On 14 March 1944 Kalinindorf was liberated. I submitted a request for going back. We received permission for reevacuation only in November. I wrote to the village council that we were returning and asked them to inform me on what happened to our relatives. They wrote me back that Moishe and Kreina Freidkins and their children were shot by fascists in Kalinindorf. I received the same notification for my father and stepmother in Sagaydak. I was eager to go back to my home place. Our return trip lasted for about a month. The trains were passing by without stopping, so overcrowded they were and we had to wait at stations for a long time before getting on another train. Finally in late December 1944 we arrived at Kalinindorf. I hired a wagon to take us home. Our house was there, but the door was locked. A Ukrainian woman and her son had moved into our house. She came back in the evening with a friend of hers and chairman of the village council. They allowed us to live in half of the house, but we were happy about it. Hungry and exhausted, we fell asleep on the floor. In the morning we found out that there was nothing left in the house: this woman had taken our belongings away. Our Russian neighbor Maria came to see us. She was very happy that we were back. She gave us stools, dishes, buckets and casseroles: everything we needed to start with. That same day the Ukrainian woman moved into another Jewish house. Its owners had perished. There were many empty Jewish houses in Kalinindorf and other colonies. Tsylia and I went to work in the kolkhoz. People were helping us giving us whatever they could. I remember how my son got severely ill. I found the apartment of an assistant doctor, but he wasn’t at home. When I returned home, my son was almost fainting from pain and I burst into tears for the first time in the past years. I felt so unhappy that I rescued my son in Asia and in the hard conditions when we were evacuation, but now my son was dying. At night the assistant doctor knocked on the door. He examined my son, gave him some medications and stayed beside him through the night till my son got better.

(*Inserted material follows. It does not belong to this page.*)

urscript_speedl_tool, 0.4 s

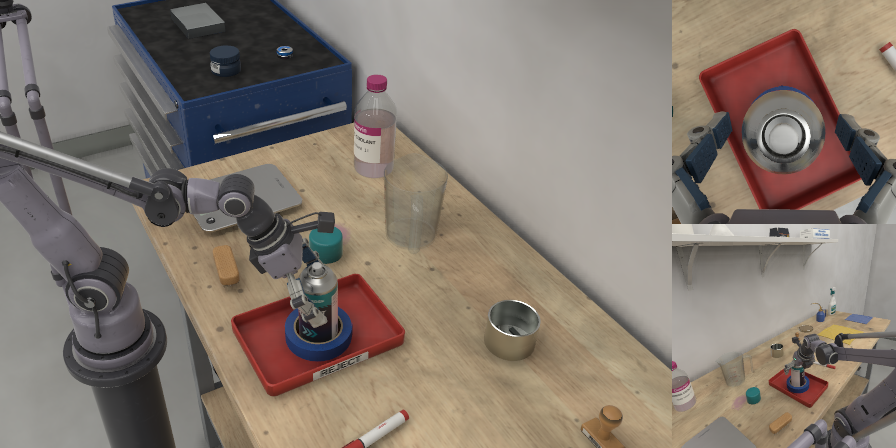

In January 1945 the Supreme Soviet issued an order about opening children’s homes for all homeless children. In Kalinindorf a children’s home was opened in the building of the Jewish school built before the war. The executive committee [20] authorized me to take the responsibility for restoration of the building and opening of the children’s home. We gathered bricks to make a stove and washed and cleaned the walls and windows, bought beds, desks, blankets and bed sheets. The villagers also donated whatever they could. On 16 March 1945 I conducted the opening ceremony. At first there were six children in the home. Four of them were German children, whose parents had been deported from the colony before fascists came to the village. The children stayed in a Ukrainian family. At first I was acting director of this home till they appointed a nice man for this position. He returned from the front where he had lost his arms. I became a teacher. I assisted director with everything. We celebrated 9 May 1945 – Victory Day, in the children’s home. God, it was happiness!

Some time later men began to return from the front. In early 1946 Abram Aral, our neighbor, returned. We were friends with his family before the war. Abram had a wife and two children: Sonia, 6 years old and a baby son. His older brother Shmilyk lived in this same house. When the war began, Abram was recruited to the army and Shmilyk took his time considering whether they should evacuate or stay home. When they finally decided to move, it was too late. There were Germans all around. They were shot by fascists in 1941. Abram’s sister from Zaporozhie, whose husband perished at the front, came to live with him. Abram and his sister often came by to see us and Tsylia visited them. We were sad about our deceased dear ones often talking about them. In summer 1946 Tsylia’s husband Avrum returned from the front. They moved to Kherson, and my mother-in-law Rasia went with them. My mother-in-law sold the house under condition that my son and son would live there as long as we needed. Some time later Abram and I felt that there was more to our relationship than just the memories: our late and much suffered for love came to us. I moved in with Abram and we got married in 1947.

We got along very well. My husband was good to Mikhail and my son began to call him ‘papa’. In 1948 our son was born. I named him Alexandr after Avrum’s brother Shmidyk. I worked in the children’s home and my husband worked as a storekeeper in the military registry office. In 1956 our second son was born. I named him Yuriy after my father (Yefim is ‘Yuhym’ in Ukrainian, and I found the name with the same first letter). My mother-in-law Rasia visited us every summer.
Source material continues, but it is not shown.